Florida Gov. Charlie Crist has a bill on his desk that promises to clarify the state’s regulation of the surplus lines insurance business.
The Florida Senate on May 1 joined in the House in passing the measure lobbied for by the industry.
The measure restores the industry’s traditional exemption from state regulation of its forms and policies, an exemption that was undermined by two court rulings last year. The restoration of the regulatory exemption is retroactive to surplus insurance business written on or after Oct. 1, 1988.
The court rulings had raised the possibility that surplus lines carriers’ policies and forms would have to be approved by the state before use, a requirement this industry does not face in any other state.
The bill (CS/HB 853) also adds consumer protections and customer disclosure requirements that were urged by trial lawyers. These requirements go into effect Oct. 1, 2009.
The Florida Surplus Lines Association has been working with surplus lines, Lloyd’s and other property/casualty lobbyists in Tallahassee for weeks to convince lawmakers that the measure is essential for maintaining markets for hard-to-place insurance risks.
The trial bar lobby sought and achieved several amendments, including one assuring that attorneys’ fees must be incorporated into any court award against a surplus lines insurer.
For the most part, the legislation appears to accomplish what surplus lines professionals believe they need to maintain a healthy marketplace for surplus lines insurance.
“Passage of this legislation is also a victory by insurers and the state’s business community over the trial bar, who saw the court decisions as an invitation to endless litigation against surplus lines insurers whose policies suddenly were required to meet requirements that had previously applied only to admitted insurers,”
said Cecil Pearce, American Insurance Association vice president of state affairs.
The new disclosure provisions include requiring surplus lines insurers to print on the policy a notice if it contains a separate deductible or a co-pay provision for hurricane or wind losses, which may result in high out-of-pocket expenses to the insured, as well as a notice stating that surplus lines insurers’ policy rates and forms are not approved by any Florida regulatory agency. Other added provisions specify the payment types for surplus premium and claims and establish time frames for certain disclosures by insurers to claimants regarding liability claims.
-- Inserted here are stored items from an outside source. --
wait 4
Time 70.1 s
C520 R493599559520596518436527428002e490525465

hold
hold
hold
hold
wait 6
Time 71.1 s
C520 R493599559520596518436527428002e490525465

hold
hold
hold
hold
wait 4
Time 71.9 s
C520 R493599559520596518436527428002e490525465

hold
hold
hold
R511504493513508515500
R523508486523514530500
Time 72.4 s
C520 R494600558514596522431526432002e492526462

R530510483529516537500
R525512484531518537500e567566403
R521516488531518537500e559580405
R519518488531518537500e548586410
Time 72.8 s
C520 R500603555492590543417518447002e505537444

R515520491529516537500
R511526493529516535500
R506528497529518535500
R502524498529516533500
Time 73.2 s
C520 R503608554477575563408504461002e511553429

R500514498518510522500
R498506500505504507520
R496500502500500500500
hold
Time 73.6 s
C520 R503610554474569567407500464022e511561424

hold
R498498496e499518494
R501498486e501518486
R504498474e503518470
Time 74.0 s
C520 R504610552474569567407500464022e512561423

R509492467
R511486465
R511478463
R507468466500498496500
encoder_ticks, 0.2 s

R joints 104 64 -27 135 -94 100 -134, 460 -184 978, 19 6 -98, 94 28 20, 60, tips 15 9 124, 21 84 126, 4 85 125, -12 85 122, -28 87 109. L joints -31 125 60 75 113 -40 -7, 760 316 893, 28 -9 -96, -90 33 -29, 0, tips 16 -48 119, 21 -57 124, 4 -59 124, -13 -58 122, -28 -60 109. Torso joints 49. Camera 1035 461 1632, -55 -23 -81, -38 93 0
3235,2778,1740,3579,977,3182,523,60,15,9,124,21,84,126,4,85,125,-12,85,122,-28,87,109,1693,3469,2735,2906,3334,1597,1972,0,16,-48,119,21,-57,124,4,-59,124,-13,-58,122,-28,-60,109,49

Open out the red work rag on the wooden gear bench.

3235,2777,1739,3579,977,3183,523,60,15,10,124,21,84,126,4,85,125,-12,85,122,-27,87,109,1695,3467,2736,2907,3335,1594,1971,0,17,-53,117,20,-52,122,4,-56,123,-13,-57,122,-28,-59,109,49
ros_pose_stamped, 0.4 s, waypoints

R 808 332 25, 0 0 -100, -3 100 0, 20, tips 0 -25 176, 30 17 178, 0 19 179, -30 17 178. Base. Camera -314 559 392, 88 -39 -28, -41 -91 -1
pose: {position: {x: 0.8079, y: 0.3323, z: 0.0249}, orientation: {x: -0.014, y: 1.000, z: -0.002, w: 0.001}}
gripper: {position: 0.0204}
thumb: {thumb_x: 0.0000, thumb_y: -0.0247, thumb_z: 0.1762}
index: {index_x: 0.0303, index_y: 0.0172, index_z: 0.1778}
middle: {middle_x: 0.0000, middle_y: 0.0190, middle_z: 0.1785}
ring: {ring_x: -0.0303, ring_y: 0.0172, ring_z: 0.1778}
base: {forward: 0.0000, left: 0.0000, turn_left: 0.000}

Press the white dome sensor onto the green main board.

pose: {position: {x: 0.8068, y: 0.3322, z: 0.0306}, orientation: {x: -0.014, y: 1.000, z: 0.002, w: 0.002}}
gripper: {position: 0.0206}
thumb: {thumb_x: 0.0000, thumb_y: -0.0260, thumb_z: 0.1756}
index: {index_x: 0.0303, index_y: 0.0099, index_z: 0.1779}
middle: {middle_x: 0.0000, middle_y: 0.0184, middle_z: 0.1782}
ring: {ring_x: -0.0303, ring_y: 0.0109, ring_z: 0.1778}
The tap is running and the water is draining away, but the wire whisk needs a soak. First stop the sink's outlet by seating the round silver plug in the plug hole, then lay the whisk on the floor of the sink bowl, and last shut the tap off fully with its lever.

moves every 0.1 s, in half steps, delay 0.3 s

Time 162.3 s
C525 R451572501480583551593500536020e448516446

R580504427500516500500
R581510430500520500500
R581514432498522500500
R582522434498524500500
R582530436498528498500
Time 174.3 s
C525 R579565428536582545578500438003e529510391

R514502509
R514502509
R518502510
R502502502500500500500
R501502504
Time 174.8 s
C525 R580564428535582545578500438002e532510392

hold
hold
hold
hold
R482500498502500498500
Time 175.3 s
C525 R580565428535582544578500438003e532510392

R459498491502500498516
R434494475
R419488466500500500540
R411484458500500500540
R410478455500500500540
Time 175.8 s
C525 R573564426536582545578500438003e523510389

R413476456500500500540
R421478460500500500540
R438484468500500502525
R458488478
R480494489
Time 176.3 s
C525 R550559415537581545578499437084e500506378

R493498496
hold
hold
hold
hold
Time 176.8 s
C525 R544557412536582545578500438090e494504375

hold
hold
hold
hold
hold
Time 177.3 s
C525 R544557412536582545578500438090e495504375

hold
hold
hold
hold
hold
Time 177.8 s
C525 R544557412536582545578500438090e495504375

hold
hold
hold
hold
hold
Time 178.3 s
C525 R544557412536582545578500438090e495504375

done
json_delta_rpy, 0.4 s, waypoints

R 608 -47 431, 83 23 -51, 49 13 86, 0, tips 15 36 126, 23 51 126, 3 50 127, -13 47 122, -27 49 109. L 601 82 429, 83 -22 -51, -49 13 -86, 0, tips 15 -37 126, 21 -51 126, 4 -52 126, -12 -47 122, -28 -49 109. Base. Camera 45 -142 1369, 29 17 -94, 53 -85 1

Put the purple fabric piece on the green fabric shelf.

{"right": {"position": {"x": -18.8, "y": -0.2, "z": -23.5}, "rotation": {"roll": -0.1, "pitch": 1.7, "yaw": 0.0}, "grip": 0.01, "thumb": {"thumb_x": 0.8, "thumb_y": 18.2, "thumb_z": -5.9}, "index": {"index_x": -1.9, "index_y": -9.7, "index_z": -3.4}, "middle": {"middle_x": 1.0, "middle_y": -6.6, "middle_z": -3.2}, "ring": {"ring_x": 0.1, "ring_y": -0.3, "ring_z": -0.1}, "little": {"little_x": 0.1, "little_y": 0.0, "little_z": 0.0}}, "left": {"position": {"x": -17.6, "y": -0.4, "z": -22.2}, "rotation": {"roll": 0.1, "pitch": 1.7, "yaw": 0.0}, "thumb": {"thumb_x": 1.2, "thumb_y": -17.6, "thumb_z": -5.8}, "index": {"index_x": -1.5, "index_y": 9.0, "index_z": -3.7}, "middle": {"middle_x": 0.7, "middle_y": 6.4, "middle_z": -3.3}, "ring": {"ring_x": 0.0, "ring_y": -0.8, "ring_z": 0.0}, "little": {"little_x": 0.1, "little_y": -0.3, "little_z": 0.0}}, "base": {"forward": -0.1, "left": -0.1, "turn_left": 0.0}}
The legislation addresses the regulatory exemption by clarifying that the regulatory provisions of state insurance law in chapter 627 do not apply to surplus lines insurance unless a statutory section specifically states it applies to such insurers.
The bill applies retroactively to Oct.1, 1988 because that is the effective date of the original law adding the surplus lines exemption to the statute.
Surplus lines insurers write policies for unusual situations that include hazardous materials transporters, commercial trucking enterprises, day care centers, older homes located in coastal areas, professional athletes, hospitals, expensive boats and cars, and medical malpractice. In order to place business with a surplus lines insurer, a surplus lines agent must make a “diligent effort” to place the policy with a Florida-authorized insurer, which is shown by having three written rejections of coverage from authorized insurers currently writing the type of insurance being sought.